On the plus side, the perfect strangers are played by Kate Winslet and Idris Elba, who are, believe it or not, actually the third-stringers on the film, following the departures of Margot Robbie/Michael Fassbender and Rosamund Pike/Charlie Hunnam. But it also makes you wonder who Winslet and Elba owed favors to; there’s no reason whatsoever for them to be here. It’s as if Meryl Streep and Clint Eastwood decided to make The Bridges of Madison County or something. Oh wait.
To be fair, there’s actually plenty to like about The Mountain Between Us. Director Hany Abu-Assad (Omar, Paradise Now) takes full advantage of the natural setting. Filming in British Columbia, he made sure to highlight the gorgeous scenery; parts of it even look like they came straight from The Revenant’s cutting room floor. And the extended single tracking shot of the moments before and during the crash is a pretty nifty sequence.
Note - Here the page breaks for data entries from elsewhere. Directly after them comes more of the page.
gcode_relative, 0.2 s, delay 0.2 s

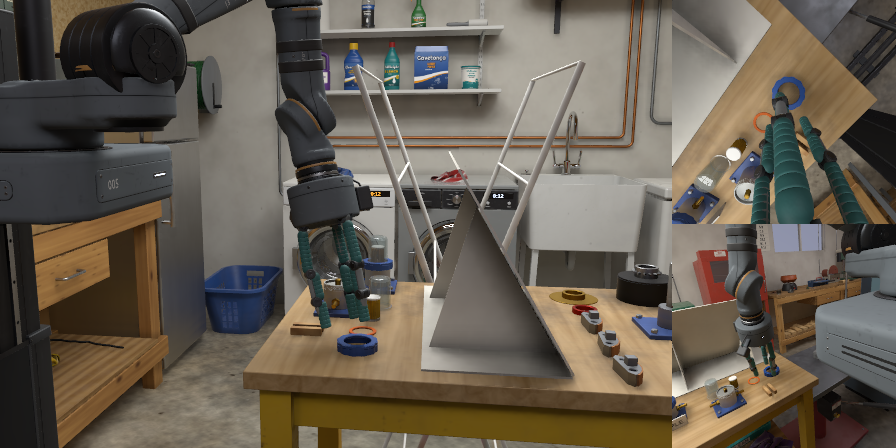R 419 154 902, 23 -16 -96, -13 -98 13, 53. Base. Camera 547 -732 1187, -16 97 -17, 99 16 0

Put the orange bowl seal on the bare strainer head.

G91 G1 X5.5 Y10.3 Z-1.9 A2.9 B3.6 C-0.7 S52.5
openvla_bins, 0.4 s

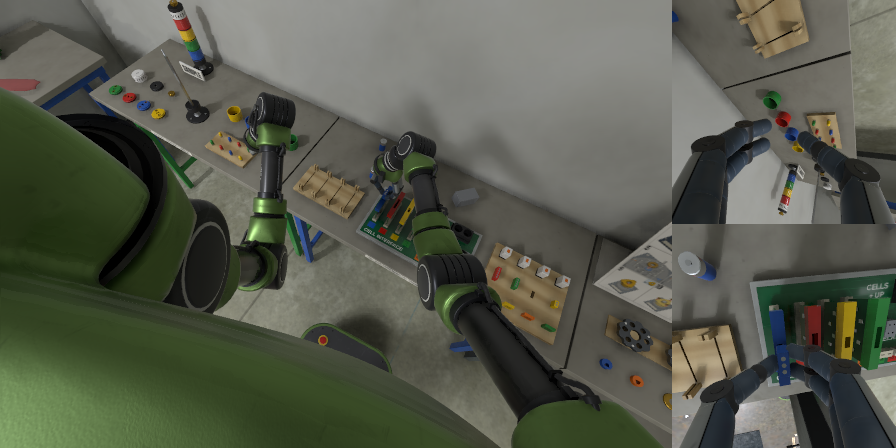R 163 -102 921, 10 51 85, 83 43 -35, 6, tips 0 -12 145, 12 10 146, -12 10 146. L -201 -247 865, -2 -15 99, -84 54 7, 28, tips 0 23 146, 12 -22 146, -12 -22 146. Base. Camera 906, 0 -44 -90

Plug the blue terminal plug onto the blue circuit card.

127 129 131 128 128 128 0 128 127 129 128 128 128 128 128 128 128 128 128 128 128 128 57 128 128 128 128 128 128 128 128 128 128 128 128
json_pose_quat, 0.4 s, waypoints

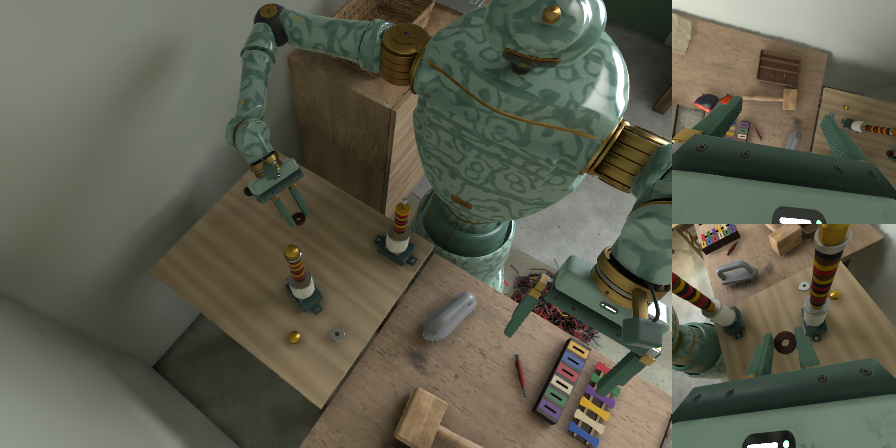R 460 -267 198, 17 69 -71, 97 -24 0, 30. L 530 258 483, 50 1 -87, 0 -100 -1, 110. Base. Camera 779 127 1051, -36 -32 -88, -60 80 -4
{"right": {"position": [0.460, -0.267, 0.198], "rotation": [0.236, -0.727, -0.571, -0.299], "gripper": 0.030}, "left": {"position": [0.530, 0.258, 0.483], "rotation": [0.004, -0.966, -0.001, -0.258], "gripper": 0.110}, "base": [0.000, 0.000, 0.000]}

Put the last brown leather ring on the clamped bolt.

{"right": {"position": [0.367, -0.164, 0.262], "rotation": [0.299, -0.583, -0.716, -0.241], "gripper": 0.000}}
Plus, Elba and Winslet bring their usual off-the-chart talents (and equally noteworthy good looks) to the proceedings, and the first ninety minutes are actually chock-full of some fairly compelling stuff, despite a bevy of whew-just-in-time happenings.
It’s only when we get to the ending that things go south, and man, do they go really south really quickly. Knowing it’s based on a romance novel, I’m sure you can guess where it’s all headed, but I’ll avoid spoilers just in case. Suffice to say that being lost in the wilderness for three-plus weeks with someone can wreak havoc on your old life back home. The final shot is as ridiculous as they come, and, in fact, simply excising the last thirty seconds of the film would have gone a long way toward saving this silliness.
It’s not outside the realm of possibility that the The Mountain Between Us could actually be up for serious award consideration later this year. Elba and/or Winslet are legitimately worth a thought on the acting side, even as the movie itself may find some attention from the Razzies folks.
Come for the human drama against the elements, the sweeping vistas, and the top-shelf acting, but, for heaven’s sake, get out before the end.